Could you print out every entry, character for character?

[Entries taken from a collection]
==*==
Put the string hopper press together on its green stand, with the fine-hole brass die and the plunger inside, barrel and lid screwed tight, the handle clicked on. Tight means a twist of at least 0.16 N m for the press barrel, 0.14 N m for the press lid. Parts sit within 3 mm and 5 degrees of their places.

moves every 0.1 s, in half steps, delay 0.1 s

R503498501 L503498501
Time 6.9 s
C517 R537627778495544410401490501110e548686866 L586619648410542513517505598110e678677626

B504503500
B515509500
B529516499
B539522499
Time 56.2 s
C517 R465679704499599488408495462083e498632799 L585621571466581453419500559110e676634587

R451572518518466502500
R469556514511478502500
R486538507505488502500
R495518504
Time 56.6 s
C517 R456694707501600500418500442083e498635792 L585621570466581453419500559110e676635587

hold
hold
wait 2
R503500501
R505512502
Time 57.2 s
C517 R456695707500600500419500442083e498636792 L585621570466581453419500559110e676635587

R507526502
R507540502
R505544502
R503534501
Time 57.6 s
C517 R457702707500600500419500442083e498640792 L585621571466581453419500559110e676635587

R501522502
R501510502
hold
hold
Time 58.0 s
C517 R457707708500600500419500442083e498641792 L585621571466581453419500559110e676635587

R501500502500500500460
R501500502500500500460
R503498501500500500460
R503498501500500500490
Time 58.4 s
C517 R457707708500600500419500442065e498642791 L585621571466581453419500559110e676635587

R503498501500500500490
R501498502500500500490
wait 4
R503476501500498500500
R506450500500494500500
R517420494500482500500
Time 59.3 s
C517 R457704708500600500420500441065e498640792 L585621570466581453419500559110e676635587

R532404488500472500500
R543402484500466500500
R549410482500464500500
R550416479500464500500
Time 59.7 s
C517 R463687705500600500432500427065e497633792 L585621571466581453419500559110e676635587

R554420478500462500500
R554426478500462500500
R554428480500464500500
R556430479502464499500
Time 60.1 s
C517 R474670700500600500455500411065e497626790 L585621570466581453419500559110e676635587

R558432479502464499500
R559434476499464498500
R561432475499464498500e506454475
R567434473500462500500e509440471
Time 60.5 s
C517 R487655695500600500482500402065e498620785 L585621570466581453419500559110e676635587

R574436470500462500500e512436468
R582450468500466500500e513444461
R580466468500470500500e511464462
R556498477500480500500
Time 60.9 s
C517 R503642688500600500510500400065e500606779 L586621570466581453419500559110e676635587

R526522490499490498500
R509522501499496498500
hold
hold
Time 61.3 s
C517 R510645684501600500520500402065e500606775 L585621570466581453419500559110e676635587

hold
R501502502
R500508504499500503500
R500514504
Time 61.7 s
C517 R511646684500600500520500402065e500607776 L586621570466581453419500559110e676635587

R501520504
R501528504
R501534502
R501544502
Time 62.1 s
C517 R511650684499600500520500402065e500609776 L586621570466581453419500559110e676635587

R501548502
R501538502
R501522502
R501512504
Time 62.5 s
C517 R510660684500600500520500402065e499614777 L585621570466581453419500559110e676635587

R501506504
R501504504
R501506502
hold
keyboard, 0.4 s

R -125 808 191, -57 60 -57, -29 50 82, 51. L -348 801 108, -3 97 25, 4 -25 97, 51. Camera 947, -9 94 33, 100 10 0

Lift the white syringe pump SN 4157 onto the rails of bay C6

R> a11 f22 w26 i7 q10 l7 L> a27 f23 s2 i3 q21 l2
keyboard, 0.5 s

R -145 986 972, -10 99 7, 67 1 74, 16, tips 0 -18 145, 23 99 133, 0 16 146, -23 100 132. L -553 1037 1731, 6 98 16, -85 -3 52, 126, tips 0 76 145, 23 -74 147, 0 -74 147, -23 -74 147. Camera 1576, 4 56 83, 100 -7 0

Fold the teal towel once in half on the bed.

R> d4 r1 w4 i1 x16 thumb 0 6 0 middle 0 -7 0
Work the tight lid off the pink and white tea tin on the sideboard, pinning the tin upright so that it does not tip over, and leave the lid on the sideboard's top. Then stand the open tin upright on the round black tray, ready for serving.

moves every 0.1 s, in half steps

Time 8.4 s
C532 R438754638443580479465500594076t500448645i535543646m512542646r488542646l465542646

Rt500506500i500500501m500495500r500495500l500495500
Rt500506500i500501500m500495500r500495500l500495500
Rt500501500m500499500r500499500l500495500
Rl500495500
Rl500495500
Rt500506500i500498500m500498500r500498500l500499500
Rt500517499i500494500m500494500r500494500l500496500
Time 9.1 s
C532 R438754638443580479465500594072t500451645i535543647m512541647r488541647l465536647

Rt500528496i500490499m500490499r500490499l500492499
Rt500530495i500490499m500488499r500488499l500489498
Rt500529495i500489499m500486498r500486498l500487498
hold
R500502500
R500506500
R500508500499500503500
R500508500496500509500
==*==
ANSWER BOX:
Put the string hopper press together on its green stand, with the fine-hole brass die and the plunger inside, barrel and lid screwed tight, the handle clicked on. Tight means a twist of at least 0.16 N m for the press barrel, 0.14 N m for the press lid. Parts sit within 3 mm and 5 degrees of their places.

moves every 0.1 s, in half steps, delay 0.1 s

R503498501 L503498501
Time 6.9 s
C517 R537627778495544410401490501110e548686866 L586619648410542513517505598110e678677626

B504503500
B515509500
B529516499
B539522499
Time 56.2 s
C517 R465679704499599488408495462083e498632799 L585621571466581453419500559110e676634587

R451572518518466502500
R469556514511478502500
R486538507505488502500
R495518504
Time 56.6 s
C517 R456694707501600500418500442083e498635792 L585621570466581453419500559110e676635587

hold
hold
wait 2
R503500501
R505512502
Time 57.2 s
C517 R456695707500600500419500442083e498636792 L585621570466581453419500559110e676635587

R507526502
R507540502
R505544502
R503534501
Time 57.6 s
C517 R457702707500600500419500442083e498640792 L585621571466581453419500559110e676635587

R501522502
R501510502
hold
hold
Time 58.0 s
C517 R457707708500600500419500442083e498641792 L585621571466581453419500559110e676635587

R501500502500500500460
R501500502500500500460
R503498501500500500460
R503498501500500500490
Time 58.4 s
C517 R457707708500600500419500442065e498642791 L585621571466581453419500559110e676635587

R503498501500500500490
R501498502500500500490
wait 4
R503476501500498500500
R506450500500494500500
R517420494500482500500
Time 59.3 s
C517 R457704708500600500420500441065e498640792 L585621570466581453419500559110e676635587

R532404488500472500500
R543402484500466500500
R549410482500464500500
R550416479500464500500
Time 59.7 s
C517 R463687705500600500432500427065e497633792 L585621571466581453419500559110e676635587

R554420478500462500500
R554426478500462500500
R554428480500464500500
R556430479502464499500
Time 60.1 s
C517 R474670700500600500455500411065e497626790 L585621570466581453419500559110e676635587

R558432479502464499500
R559434476499464498500
R561432475499464498500e506454475
R567434473500462500500e509440471
Time 60.5 s
C517 R487655695500600500482500402065e498620785 L585621570466581453419500559110e676635587

R574436470500462500500e512436468
R582450468500466500500e513444461
R580466468500470500500e511464462
R556498477500480500500
Time 60.9 s
C517 R503642688500600500510500400065e500606779 L586621570466581453419500559110e676635587

R526522490499490498500
R509522501499496498500
hold
hold
Time 61.3 s
C517 R510645684501600500520500402065e500606775 L585621570466581453419500559110e676635587

hold
R501502502
R500508504499500503500
R500514504
Time 61.7 s
C517 R511646684500600500520500402065e500607776 L586621570466581453419500559110e676635587

R501520504
R501528504
R501534502
R501544502
Time 62.1 s
C517 R511650684499600500520500402065e500609776 L586621570466581453419500559110e676635587

R501548502
R501538502
R501522502
R501512504
Time 62.5 s
C517 R510660684500600500520500402065e499614777 L585621570466581453419500559110e676635587

R501506504
R501504504
R501506502
hold
keyboard, 0.4 s

R -125 808 191, -57 60 -57, -29 50 82, 51. L -348 801 108, -3 97 25, 4 -25 97, 51. Camera 947, -9 94 33, 100 10 0

Lift the white syringe pump SN 4157 onto the rails of bay C6

R> a11 f22 w26 i7 q10 l7 L> a27 f23 s2 i3 q21 l2
keyboard, 0.5 s

R -145 986 972, -10 99 7, 67 1 74, 16, tips 0 -18 145, 23 99 133, 0 16 146, -23 100 132. L -553 1037 1731, 6 98 16, -85 -3 52, 126, tips 0 76 145, 23 -74 147, 0 -74 147, -23 -74 147. Camera 1576, 4 56 83, 100 -7 0

Fold the teal towel once in half on the bed.

R> d4 r1 w4 i1 x16 thumb 0 6 0 middle 0 -7 0
Work the tight lid off the pink and white tea tin on the sideboard, pinning the tin upright so that it does not tip over, and leave the lid on the sideboard's top. Then stand the open tin upright on the round black tray, ready for serving.

moves every 0.1 s, in half steps

Time 8.4 s
C532 R438754638443580479465500594076t500448645i535543646m512542646r488542646l465542646

Rt500506500i500500501m500495500r500495500l500495500
Rt500506500i500501500m500495500r500495500l500495500
Rt500501500m500499500r500499500l500495500
Rl500495500
Rl500495500
Rt500506500i500498500m500498500r500498500l500499500
Rt500517499i500494500m500494500r500494500l500496500
Time 9.1 s
C532 R438754638443580479465500594072t500451645i535543647m512541647r488541647l465536647

Rt500528496i500490499m500490499r500490499l500492499
Rt500530495i500490499m500488499r500488499l500489498
Rt500529495i500489499m500486498r500486498l500487498
hold
R500502500
R500506500
R500508500499500503500
R500508500496500509500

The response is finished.